Noticeably missing from the list is Bode Miller, who left the team to ski as an independent.

Jesse Hunt, U.S. alpine director, said the group, from the A team through the developmental team, includes 27 men and 27 women; 15 are Olympians.

The team, now in full summer training mode, will kick off the 2007-08 World Cup season in October. The top U.S. ski team stars will be showcased in early December when the World Cup comes to Beaver Creek and Aspen.

Mancuso produced the finest U.S. women's World Cup season since 1984, winning her first four races while finishing third overall. She also collected another World Championships medal — the third of her career — a silver in the super combined during the 2007 FIS Alpine World Ski Championships in Are, Sweden.

She was also named U.S. Alpine Skier of the Year by Ski Racing magazine.
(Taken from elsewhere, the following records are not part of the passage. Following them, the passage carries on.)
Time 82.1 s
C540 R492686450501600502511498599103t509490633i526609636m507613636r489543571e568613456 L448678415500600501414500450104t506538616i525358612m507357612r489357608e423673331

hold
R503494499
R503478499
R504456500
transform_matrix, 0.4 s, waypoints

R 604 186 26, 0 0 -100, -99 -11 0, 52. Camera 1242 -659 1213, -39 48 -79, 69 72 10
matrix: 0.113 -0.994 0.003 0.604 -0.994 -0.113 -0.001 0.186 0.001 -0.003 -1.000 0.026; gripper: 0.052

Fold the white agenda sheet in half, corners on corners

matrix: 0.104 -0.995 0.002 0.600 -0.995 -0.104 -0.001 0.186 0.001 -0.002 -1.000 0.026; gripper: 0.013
Kildow added three World Cup victories — she has seven in her career — and earned the silver medal in downhill and super G at Worlds before a knee injury shortened her 2007 season by a month.

Nyman earned his first World Cup top-3 finish during the December race at Beaver Creek, and two weeks later won his first race, capturing the downhill in Val Gardena, Italy.

Despite starting the season with a broken hand, Ligety had two more World Cup podiums and finished with two U.S. championships for the third straight season.

"This team is loaded with talent, from our top athletes that have had Olympic, World Championship and World Cup success to the up-and-coming athletes that have been successful at the Europa Cup and NorAm levels and are ready to take a step up," Hunt said. "This is a team — on both the men's and women's side — that has shown the potential to reach our goal of winning at every level."

The annual Visa Birds of Prey men's races will be Nov. 29-Dec. 2 (super combined, downhill, super G and giant slalom) at Beaver Creek, Colo., this year.

The Aspen Winternational Dec. 7-9 (downhill, super G and slalom) will have the first women's World Cup downhill in the United States since 1997 and mark the 40th anniversary of the first women's World Cup downhill in Aspen.